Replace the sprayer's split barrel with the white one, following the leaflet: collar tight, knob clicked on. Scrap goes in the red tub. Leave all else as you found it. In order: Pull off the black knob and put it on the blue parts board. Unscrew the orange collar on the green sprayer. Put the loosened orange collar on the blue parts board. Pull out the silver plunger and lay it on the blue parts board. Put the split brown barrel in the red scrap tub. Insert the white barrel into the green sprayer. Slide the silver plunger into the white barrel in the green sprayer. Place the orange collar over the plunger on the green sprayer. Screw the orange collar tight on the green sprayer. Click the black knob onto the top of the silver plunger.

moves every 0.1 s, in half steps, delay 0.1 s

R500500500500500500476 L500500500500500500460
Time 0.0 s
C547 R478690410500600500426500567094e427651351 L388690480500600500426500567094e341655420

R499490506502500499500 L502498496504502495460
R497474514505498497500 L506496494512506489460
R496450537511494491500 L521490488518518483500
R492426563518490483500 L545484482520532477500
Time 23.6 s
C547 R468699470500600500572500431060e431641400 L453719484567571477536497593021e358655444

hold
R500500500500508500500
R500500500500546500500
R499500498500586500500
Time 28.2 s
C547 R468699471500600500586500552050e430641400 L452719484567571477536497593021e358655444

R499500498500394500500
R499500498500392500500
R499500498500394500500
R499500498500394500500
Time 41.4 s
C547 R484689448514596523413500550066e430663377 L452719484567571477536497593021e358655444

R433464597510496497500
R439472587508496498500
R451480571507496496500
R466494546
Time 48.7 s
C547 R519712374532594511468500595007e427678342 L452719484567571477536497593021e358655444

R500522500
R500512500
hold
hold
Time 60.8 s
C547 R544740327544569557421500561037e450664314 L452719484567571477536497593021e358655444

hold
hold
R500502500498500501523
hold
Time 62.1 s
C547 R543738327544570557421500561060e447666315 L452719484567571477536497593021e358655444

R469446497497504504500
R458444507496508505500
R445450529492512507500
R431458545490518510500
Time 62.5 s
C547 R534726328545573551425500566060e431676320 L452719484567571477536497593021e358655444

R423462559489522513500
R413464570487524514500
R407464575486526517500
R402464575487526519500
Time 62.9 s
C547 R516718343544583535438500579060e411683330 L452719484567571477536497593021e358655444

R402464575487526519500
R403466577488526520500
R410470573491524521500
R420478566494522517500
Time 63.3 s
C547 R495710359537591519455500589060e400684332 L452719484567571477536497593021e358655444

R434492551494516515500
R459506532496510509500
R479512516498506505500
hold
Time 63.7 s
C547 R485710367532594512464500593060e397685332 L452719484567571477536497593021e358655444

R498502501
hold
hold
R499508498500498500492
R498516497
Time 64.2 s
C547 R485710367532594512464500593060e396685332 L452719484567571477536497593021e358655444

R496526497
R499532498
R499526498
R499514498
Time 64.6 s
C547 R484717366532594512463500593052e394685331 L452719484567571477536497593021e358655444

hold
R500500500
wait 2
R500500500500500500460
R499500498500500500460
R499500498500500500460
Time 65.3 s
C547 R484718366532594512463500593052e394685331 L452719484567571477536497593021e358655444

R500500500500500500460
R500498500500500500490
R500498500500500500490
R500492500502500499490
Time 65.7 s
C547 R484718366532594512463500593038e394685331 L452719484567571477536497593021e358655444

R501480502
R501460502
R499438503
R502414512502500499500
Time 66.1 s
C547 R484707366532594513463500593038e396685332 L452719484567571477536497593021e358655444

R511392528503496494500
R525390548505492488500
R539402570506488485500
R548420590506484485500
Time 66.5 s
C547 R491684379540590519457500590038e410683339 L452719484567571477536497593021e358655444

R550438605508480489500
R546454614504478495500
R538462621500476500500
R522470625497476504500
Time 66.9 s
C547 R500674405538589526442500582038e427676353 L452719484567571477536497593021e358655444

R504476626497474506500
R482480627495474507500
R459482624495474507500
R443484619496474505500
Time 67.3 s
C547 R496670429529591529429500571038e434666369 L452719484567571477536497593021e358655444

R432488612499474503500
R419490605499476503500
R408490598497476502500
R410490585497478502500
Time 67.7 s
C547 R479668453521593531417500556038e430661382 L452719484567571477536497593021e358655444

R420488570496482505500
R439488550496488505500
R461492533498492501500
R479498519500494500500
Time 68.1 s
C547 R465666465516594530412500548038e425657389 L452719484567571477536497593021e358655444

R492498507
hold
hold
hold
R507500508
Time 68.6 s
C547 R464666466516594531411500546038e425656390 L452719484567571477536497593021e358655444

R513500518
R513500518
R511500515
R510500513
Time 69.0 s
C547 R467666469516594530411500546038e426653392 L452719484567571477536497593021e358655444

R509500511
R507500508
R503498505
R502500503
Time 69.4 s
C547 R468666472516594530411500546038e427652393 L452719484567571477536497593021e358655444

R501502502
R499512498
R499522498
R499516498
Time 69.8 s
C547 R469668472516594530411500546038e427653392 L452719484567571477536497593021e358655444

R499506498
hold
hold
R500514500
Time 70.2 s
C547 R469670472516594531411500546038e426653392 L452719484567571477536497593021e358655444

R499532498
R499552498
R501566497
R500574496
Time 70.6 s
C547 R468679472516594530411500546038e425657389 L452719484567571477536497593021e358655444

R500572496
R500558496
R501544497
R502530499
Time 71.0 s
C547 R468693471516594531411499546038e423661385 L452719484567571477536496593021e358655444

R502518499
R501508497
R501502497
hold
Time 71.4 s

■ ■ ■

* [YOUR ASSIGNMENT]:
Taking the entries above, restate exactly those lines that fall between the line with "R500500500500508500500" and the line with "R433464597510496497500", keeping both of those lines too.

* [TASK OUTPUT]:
R500500500500508500500
R500500500500546500500
R499500498500586500500
Time 28.2 s
C547 R468699471500600500586500552050e430641400 L452719484567571477536497593021e358655444

R499500498500394500500
R499500498500392500500
R499500498500394500500
R499500498500394500500
Time 41.4 s
C547 R484689448514596523413500550066e430663377 L452719484567571477536497593021e358655444

R433464597510496497500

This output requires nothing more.